Avoid / Minimize the Effects of Employee Litigation

Avoid / Minimize the Effects of Employee Litigation

The cost of defending a company against an employee lawsuit can be damaging to a large company and can cripple a small business. Liability insurance can offset some of the potential cost, but employee lawsuits – and judgments that result – can still be incredibly expensive. And that cost also includes the effect on employee morale, productivity, and the overall health and operation of a business. Avoiding situations that could cause employees to file suit against your company is not only smart – it's also good business.

The best way to minimize the possibility of employee litigation is to be proactive. Make sure your employee policies and employment practices eliminate opportunities for conflict, make sure you establish practices to document interactions with employees, and resolve disputes long before litigation could occur.

Sound simple? Let's take a closer look at what you can do; here's the basic process:

  • Identify potential problem areas. Review your hiring, promotion, disciplinary, and termination processes and procedures. Consider having an attorney review your policies as well as your employee handbook (and if you don't have an employee handbook, consider creating one so you can document your employee relations procedures.) Pay special attention to any process or procedure – or lack thereof – that could lead to claims of discrimination or harassment.
  • Make necessary changes to your policies. Once you've reviewed your policies, make changes that are necessary to ensure compliance with employment law. Then document the changes you make, train employees where necessary, and make sure everyone understands the requirements and expectations going forward.
  • Take the next step; focus on prevention. Policies and practices are a great start, but don't stop there. Look for ways to set up conflict management systems, make it easier for employees to let you know if problems exist, and constantly audit your systems and practices to ensure all employees follow your guidelines.

The key is to understand all of your legal responsibilities as an employer. For example, firing or otherwise disciplining an employee who is called for jury duty or who serves in the military or reserves is illegal. It is also illegal to retaliate against employees who claim harassment or discrimination or to deny long-term employees commissions or bonuses by terminating them before those benefits are vested.

If you have questions or concerns, always seek the advice of a lawyer. You may not need to engage the lawyer to actually handle the issue, but you could benefit from experienced guidance and counsel. Especially seek input if you are in a position to seriously discipline or terminate an employee in a "protected class," like an employee over the age of fifty, a member of a minority, or an employee with a disability.
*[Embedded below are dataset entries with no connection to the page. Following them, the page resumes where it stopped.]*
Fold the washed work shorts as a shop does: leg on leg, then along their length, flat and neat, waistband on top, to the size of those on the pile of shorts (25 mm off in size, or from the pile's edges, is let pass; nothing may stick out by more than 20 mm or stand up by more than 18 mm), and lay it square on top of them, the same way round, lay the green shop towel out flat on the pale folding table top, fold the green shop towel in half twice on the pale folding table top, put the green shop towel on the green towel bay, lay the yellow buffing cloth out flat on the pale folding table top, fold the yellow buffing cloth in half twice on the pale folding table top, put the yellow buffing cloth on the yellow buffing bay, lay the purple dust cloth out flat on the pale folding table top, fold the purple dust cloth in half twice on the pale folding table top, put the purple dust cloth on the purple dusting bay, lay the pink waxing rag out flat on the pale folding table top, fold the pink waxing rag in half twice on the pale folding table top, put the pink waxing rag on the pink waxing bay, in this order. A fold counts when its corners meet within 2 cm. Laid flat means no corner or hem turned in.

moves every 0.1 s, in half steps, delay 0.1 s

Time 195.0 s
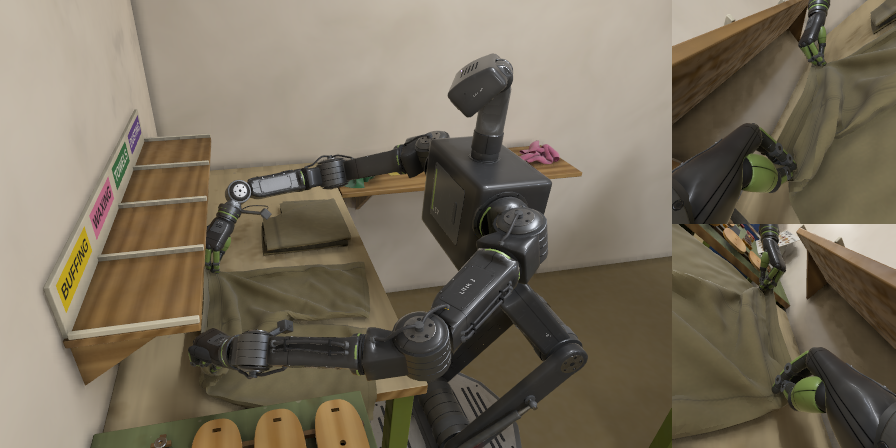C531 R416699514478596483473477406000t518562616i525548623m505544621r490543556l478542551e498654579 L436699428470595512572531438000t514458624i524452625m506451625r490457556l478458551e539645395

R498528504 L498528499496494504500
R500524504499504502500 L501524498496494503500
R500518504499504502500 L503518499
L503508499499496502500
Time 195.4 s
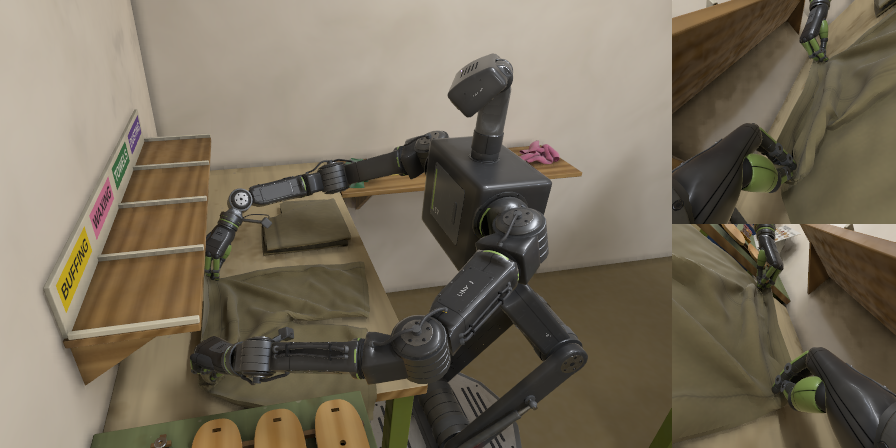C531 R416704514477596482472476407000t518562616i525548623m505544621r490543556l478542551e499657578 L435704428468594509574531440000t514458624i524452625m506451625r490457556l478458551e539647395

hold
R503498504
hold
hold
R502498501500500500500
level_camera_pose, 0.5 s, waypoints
Seek legal advice even if you plan to take an action that impacts a large number of people and you will apply that action evenly and fairly to all; large-scale actions (like layoffs or mandatory early retirement) can still be a source of litigation even if you apply those actions to a large group of diverse employees.


  • Be familiar with employment laws in your state. Federal laws vary from state laws. Also stay on top of changes and new legislation. If you can't stay on top of the legal situation, consult with a lawyer regularly to find out what you need to know to stay up-to-date.
  • For free advice, contact the Department of Labor. Your local Department of Labor office will provide free advice and guidance about your wage and benefits practices.
  • Have your policies and procedures reviewed by an experienced attorney. Send along all employee manuals, handbooks, and guides. Conduct a regular review to ensure your documents are up to date and reflect any changes in law.
  • Use appropriate applications for employment, employment contracts, and agreements. Document your processes, and make sure employees understand their responsibilities, including the areas of non-disclosure and non-competition.
  • Conduct regularly-scheduled performance reviews, and make them as accurate and complete as possible. It is difficult to defend firing an employee for poor performance when his or her last evaluation indicates acceptable (or better) performance.
  • Make job offers in writing, and specify the terms and conditions of employment. Providing (and keeping) written documentation helps ensure there are no misunderstandings later.

In spite of your best efforts, an employee may still file a discrimination, harassment, or employment law violation claim against you. If that occurs, take action:

  • Contact your lawyer immediately. Fully describe the situation, provide all relevant documentation, and take the action recommended. Especially ensure that you respond in a timely manner to all requests for information or to court orders.
  • Do not retaliate, and make sure other employees also do not retaliate. Employees have the right to file claims, and they are protected from retaliation as a result of filing claims. Act professionally at all times.
  • Follow the advice of your lawyer, and stick to your principles if you are in the right. Settling in order to avoid litigation may help in the short term, but it can also create a long-term problem for your company.
  • If you're wrong, settle quickly. Then fix the problem that caused the complaint: Incomplete policies, poor training, or a problem employee. Make sure the situation does not occur again in the future.